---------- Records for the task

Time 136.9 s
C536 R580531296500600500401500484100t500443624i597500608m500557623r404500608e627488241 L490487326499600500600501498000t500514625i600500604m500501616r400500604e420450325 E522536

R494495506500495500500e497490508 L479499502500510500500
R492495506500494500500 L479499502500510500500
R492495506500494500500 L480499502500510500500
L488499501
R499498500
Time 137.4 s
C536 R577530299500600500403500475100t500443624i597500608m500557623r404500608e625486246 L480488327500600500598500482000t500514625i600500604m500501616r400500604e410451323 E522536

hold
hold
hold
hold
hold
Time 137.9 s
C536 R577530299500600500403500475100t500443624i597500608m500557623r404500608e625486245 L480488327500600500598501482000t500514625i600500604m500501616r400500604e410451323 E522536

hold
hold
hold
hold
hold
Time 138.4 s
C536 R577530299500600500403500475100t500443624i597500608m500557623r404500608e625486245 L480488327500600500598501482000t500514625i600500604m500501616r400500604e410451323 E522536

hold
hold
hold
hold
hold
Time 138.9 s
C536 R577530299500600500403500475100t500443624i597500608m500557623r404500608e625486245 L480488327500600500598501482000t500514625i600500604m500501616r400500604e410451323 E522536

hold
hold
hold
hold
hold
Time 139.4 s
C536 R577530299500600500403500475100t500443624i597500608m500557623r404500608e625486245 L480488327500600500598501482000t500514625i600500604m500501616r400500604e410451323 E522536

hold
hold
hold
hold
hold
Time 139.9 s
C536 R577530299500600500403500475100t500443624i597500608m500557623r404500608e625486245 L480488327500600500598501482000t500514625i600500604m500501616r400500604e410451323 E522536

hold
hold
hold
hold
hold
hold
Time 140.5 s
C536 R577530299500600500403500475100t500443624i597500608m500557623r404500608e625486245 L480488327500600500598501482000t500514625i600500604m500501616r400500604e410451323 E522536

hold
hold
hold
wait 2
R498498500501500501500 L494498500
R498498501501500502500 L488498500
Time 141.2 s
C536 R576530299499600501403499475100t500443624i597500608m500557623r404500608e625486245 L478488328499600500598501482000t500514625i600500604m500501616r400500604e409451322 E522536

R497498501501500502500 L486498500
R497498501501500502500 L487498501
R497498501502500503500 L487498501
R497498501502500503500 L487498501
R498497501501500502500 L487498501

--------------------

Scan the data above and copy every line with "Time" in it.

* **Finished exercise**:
Time 136.9 s
Time 137.4 s
Time 137.9 s
Time 138.4 s
Time 138.9 s
Time 139.4 s
Time 139.9 s
Time 140.5 s
Time 141.2 s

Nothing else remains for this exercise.